A Chinese Word Segmentation search tool under asp.net, asp.net Word Segmentation
Jieba is a retrieval library in python. Someone transplanted this library to the asp.net platform, which can completely replace the combination of lucene.net and pangu word segmentation.
I wrote this because I was asked during the interview yesterday about how to search for keywords on the website? I am talking about SQL fuzzy query, SQL statement optimization, and cache. I have been familiar with keyword word segmentation before, but there is no mature word segmentation search library on the. net platform. Unlike lucene in java, although it is also transplanted to. net, the update is slow. When I learned python, I noticed the python word segmentation search and the word cloud. I thought there was no python word segmentation retrieval library to be transplanted. net, check the python jieba library and try to port it!
Original article Introduction: jieba Chinese word segmentation. NET version: jieba. NET
On the. NET platform, the common word segmentation component is pangu, but it has not been updated for a long time. The most obvious thing is the built-in dictionary. The jieba dictionary has 0.5 million entries, while the pangu dictionary is 0.17 million, which will produce different word segmentation effects. In addition, for Unlogged words, jieba uses the HMM Model Based on the Chinese character tokenization capability and uses the Viterbi algorithm. The effect looks good.
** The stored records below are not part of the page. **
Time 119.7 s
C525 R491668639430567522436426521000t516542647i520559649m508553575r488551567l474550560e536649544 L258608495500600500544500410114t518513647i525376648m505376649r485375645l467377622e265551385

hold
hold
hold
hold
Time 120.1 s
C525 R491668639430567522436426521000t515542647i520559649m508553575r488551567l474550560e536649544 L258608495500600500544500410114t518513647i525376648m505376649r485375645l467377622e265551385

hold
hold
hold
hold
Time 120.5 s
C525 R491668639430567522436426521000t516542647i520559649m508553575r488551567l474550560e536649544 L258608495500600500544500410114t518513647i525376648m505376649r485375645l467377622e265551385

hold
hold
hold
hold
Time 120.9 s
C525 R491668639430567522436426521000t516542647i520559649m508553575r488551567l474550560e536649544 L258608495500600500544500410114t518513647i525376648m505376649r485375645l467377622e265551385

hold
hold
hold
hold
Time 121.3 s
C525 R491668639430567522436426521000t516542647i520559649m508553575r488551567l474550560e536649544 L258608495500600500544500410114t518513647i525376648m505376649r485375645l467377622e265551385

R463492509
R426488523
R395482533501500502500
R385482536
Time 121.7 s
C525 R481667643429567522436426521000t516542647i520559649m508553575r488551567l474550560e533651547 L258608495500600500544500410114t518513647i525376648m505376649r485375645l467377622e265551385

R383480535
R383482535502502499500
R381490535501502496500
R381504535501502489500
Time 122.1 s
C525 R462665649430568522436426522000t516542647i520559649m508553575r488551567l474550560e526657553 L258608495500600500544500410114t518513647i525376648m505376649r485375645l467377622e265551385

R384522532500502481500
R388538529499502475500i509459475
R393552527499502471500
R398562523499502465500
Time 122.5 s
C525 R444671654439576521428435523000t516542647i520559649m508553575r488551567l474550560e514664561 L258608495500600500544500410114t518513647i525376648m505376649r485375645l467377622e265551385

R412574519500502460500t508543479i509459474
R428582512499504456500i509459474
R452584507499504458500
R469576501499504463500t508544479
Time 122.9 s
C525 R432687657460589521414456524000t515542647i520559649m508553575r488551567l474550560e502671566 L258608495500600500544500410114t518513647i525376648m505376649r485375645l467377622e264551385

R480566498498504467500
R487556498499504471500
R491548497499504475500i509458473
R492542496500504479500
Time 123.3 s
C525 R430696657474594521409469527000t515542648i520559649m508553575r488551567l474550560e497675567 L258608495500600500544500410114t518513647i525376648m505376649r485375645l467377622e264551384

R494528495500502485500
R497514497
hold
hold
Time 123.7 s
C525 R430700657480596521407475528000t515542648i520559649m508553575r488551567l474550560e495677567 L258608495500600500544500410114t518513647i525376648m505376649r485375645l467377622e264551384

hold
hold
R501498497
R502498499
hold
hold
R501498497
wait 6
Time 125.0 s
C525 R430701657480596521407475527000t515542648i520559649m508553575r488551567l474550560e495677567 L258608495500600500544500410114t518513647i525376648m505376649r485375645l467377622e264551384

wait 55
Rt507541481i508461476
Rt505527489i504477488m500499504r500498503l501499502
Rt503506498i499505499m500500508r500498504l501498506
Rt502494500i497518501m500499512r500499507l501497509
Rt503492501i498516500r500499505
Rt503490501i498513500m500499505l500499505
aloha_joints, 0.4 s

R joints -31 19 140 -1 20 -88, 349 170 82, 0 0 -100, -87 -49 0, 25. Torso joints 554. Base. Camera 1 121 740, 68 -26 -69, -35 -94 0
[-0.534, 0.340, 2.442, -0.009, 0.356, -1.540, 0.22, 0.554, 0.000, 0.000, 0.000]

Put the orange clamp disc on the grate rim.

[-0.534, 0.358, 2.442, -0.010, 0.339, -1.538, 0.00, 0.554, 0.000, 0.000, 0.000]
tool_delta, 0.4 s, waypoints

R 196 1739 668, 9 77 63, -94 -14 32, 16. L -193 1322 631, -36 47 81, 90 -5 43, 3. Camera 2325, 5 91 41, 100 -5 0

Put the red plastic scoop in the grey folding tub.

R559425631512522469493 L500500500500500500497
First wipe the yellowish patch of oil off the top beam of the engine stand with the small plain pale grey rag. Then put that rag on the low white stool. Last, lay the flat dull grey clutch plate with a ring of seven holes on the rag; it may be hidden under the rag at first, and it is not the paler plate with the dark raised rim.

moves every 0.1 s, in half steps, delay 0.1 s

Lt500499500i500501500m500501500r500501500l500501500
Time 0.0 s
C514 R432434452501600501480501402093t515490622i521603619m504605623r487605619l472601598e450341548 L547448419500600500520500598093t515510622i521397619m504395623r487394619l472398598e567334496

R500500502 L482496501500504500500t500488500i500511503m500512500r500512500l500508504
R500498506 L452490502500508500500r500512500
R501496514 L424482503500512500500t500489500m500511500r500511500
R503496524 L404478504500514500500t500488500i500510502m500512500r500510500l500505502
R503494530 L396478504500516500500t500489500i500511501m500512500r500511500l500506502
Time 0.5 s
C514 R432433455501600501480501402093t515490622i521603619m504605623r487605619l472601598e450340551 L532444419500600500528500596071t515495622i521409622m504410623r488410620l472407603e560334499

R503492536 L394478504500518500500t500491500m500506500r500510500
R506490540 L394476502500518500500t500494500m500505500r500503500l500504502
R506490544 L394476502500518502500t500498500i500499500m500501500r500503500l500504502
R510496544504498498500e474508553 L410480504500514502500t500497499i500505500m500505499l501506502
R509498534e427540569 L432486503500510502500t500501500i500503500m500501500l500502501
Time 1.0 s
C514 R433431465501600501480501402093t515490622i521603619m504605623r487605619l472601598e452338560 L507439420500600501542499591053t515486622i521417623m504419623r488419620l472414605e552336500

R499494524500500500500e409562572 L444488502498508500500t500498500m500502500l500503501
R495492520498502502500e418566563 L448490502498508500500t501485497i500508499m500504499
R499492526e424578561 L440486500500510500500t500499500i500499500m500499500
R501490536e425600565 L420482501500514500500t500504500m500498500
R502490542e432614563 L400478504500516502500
Code address github: https://github.com/anderscui/jieba.NET
You can search and download the file directly in the nuget Package Manager of VS2013:
Some people in the comments said that it would be nice to tell the MIIT virgins about the installation of 24-port switches and other technical devices each month after their subordinate departments, I tested it myself:
Var segmenter = new JiebaSegmenter (); Console. writeLine ("original retrieval statement: after passing through the subordinate departments each month, the MIIT virgin officer shall personally inform 24-port switches and other technical devices for installation"); var segments1 = segmenter. cut ("the Ministry of Industry and Information Technology (MIIT) officer should personally explain the installation of 24 ports of switches and other technical devices through subordinate departments every month", cutAll: true); Console. writeLine ("[full mode]: {0}", string. join ("/", segments1); var segments2 = segmenter. cut. writeLine ("[exact mode]: {0}", string. join ("/", segments2); var segments3 = segmenter. cut. writeLine ("[New Word Recognition]: {0}", string. join ("/", segments3); var segments4 = segmenter. cutForSearch. writeLine ("[Search Engine mode]: {0}", string. join ("/", segments4); var segments5 = segmenter. cut. writeLine ("[eliminate ambiguity]: {0}", string. join ("/", segments5); Console. read ();
Running result:
Good, except for the full mode, the rest can satisfy the order we read.